We are in the process of fixing the new API to harmonize the interface of different attacks, and I'll get back to the keras issue once that process is done

rafaelpossas commented 7 years ago

I have fixed the Keras issue on my local version and I am happy to make a pull request if needed. Here are the steps I followed (please let me know if we can improve and/or is not the right approach):

1 - Change the Convolutional2D into CNNMODEL to the new keras 2.0 api (CONV2D), note that the following parameters have changed name/format:

nb_filter -> filters float kernel dimension arguments become a single tuple argument, kernel size. E.g. a legacy call Conv2D(10, 3, 3) becomes Conv2D(10, (3, 3)) kernel_size can be set to an integer instead of a tuple, e.g. Conv2D(10, 3) is equivalent to Conv2D(10, (3, 3)).

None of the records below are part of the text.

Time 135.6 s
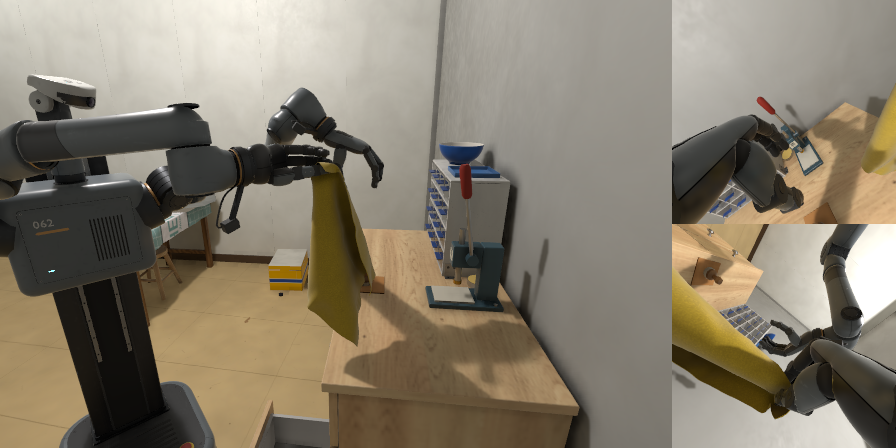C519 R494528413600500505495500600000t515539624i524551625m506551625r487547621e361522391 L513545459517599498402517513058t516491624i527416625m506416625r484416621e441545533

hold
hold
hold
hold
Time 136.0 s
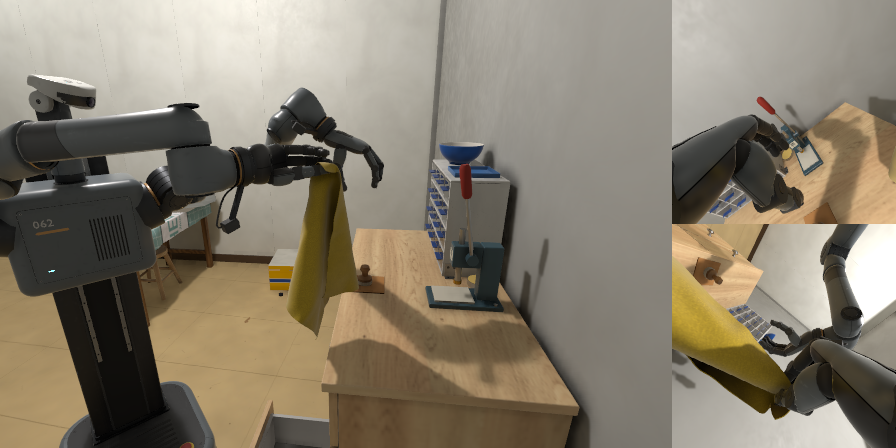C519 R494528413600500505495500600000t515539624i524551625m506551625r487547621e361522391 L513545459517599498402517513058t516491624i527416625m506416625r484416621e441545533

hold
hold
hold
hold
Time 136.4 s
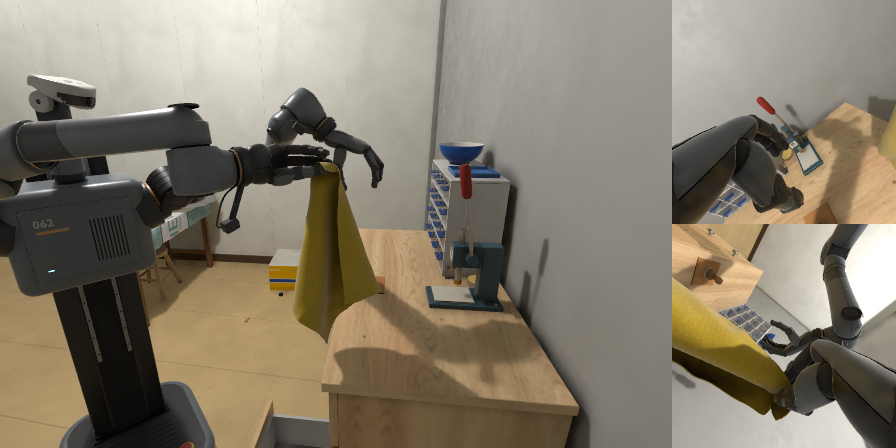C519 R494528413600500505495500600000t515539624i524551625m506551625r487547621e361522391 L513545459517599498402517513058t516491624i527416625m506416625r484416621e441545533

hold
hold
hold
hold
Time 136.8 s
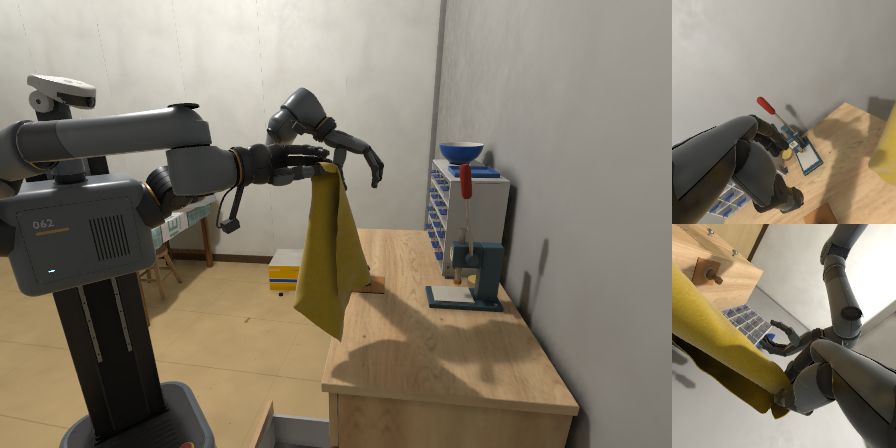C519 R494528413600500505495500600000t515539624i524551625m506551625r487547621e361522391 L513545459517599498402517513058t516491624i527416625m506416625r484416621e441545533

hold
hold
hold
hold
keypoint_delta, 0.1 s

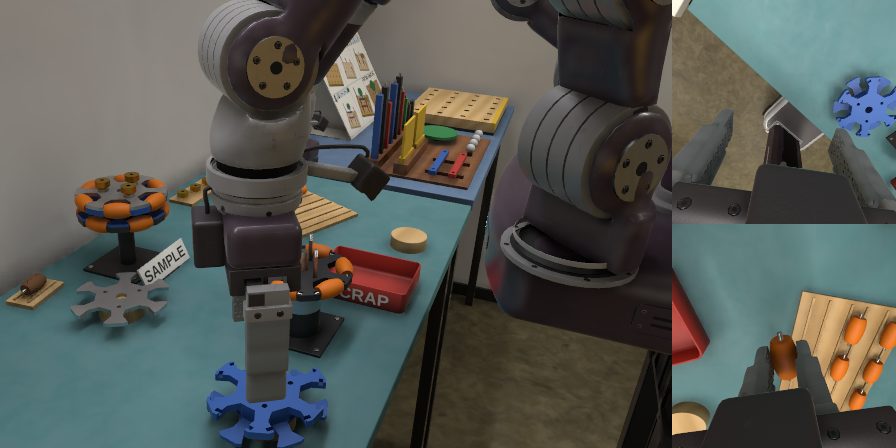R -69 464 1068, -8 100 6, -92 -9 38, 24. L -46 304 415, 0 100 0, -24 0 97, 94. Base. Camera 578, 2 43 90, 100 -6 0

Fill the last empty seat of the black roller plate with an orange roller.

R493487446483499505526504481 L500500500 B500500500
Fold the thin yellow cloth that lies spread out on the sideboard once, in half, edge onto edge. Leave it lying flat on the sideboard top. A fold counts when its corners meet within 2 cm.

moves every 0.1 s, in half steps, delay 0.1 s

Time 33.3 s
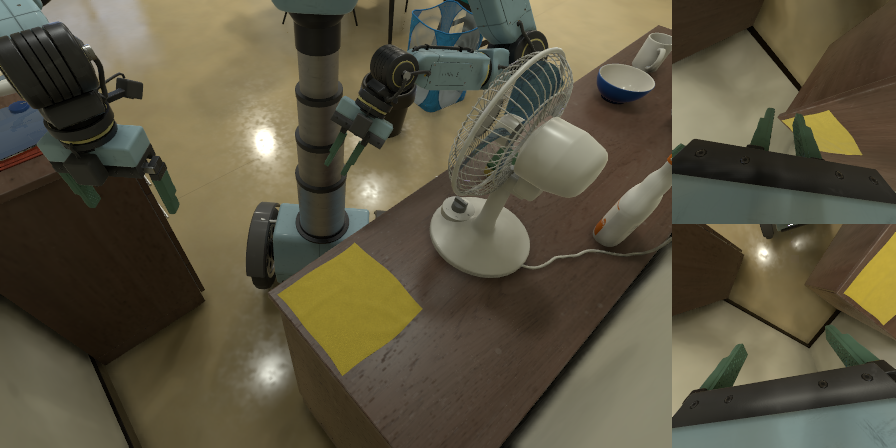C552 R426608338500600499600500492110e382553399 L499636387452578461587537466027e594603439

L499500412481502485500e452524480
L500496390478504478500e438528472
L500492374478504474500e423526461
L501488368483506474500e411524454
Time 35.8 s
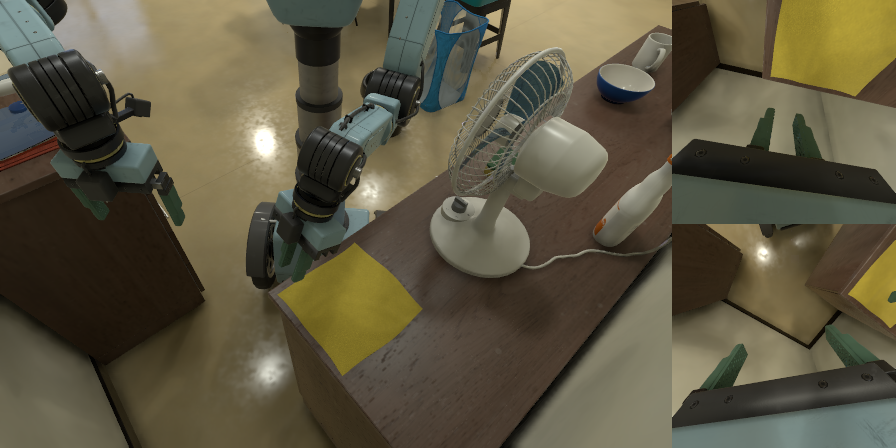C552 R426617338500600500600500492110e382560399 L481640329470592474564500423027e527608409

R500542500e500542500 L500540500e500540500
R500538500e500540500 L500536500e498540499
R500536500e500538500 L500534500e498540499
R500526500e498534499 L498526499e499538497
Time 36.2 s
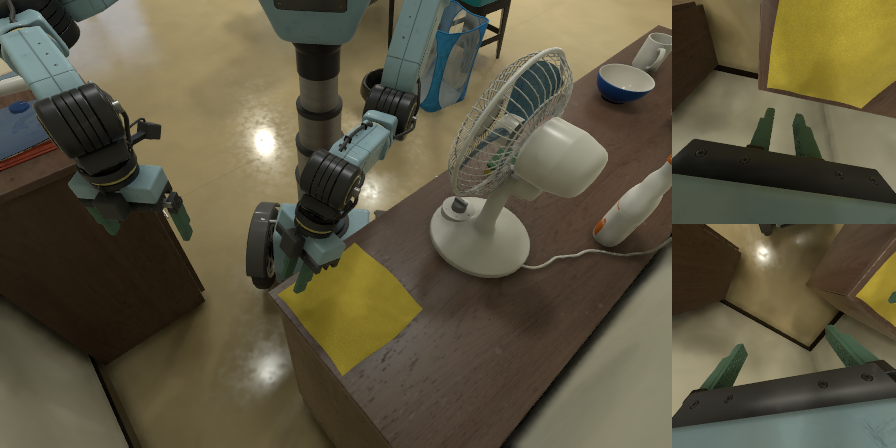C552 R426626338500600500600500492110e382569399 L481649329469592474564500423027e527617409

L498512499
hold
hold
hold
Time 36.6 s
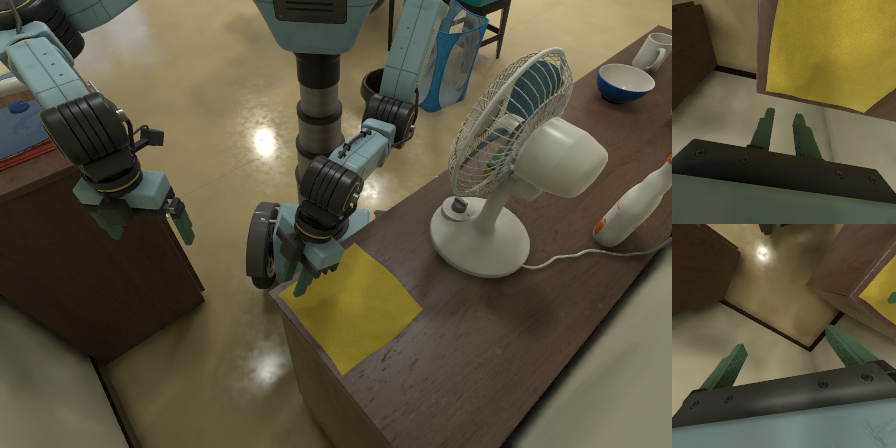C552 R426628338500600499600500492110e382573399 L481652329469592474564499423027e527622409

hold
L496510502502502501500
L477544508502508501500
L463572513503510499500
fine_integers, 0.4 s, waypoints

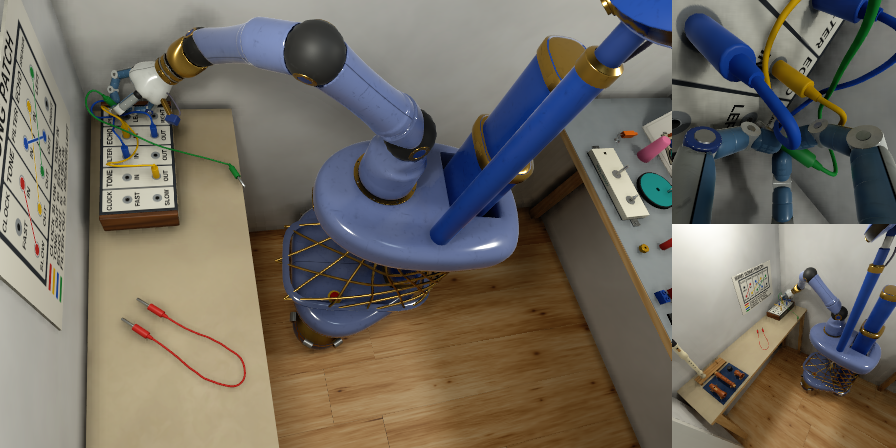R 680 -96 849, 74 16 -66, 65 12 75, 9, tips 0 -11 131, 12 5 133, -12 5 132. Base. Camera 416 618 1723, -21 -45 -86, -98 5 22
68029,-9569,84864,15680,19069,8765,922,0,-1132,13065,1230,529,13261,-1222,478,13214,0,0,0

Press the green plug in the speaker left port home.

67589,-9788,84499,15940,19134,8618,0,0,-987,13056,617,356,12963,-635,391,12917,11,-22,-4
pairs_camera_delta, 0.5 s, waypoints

subsample -> strides. Can also be set to an integer.

border_mode -> padding

2 - Inside model_eval in utils_tf.py at the end of the for loop we have the following:

accuracy += cur_batch_size * acc_value.eval( feed_dict={x: X_test[start:end], y: Y_test[start:end], keras.backend.learning_phase(): 0})

Just added a if to ignore the remaining points in case the batch has a size that is lower than the current batch size (Not sure if this would be the right approach, but at least it worked for now):

if cur_batch_size == args.batch_size: accuracy += cur_batch_size * acc_value.eval( feed_dict={x: X_test[start:end], y: Y_test[start:end], keras.backend.learning_phase(): 0})

npapernot commented 7 years ago

Thank you for the feedback @rafaelpossas

Regarding 2., we cannot ignore some test inputs when evaluating the accuracy. It's ok to repeat the inputs processed during training, but we need to ensure the accuracy returned was computed by evaluating exactly once each test input.